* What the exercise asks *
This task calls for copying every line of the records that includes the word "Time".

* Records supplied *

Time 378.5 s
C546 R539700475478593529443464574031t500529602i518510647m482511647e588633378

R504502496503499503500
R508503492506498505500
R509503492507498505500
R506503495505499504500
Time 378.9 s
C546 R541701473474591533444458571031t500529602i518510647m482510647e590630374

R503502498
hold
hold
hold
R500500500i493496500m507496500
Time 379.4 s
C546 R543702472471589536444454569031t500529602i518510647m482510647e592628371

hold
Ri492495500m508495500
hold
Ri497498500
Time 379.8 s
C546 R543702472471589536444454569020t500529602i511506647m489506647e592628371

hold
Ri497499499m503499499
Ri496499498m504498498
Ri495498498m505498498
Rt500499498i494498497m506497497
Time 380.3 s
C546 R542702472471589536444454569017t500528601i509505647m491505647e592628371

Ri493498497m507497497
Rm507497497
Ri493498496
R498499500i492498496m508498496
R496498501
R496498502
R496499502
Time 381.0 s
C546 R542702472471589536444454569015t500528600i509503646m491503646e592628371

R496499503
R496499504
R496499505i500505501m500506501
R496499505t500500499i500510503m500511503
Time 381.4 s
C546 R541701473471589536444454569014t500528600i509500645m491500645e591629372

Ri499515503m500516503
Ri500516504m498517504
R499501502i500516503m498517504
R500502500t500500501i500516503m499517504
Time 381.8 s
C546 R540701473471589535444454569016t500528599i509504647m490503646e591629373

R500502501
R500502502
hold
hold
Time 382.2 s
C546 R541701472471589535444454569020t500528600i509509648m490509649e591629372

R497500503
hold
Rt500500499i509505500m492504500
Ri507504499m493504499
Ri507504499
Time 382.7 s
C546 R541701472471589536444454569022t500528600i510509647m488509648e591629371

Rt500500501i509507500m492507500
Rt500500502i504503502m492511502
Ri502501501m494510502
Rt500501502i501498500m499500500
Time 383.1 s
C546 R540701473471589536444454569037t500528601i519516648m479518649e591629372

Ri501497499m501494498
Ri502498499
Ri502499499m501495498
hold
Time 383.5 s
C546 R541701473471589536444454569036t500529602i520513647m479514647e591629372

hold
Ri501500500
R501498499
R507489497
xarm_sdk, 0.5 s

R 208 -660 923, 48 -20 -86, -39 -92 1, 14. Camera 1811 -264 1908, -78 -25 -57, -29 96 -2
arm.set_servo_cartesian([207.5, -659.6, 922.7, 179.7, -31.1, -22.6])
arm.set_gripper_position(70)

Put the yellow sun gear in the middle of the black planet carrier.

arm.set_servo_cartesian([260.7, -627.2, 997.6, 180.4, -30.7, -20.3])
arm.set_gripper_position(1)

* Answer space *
Time 378.5 s
Time 378.9 s
Time 379.4 s
Time 379.8 s
Time 380.3 s
Time 381.0 s
Time 381.4 s
Time 381.8 s
Time 382.2 s
Time 382.7 s
Time 383.1 s
Time 383.5 s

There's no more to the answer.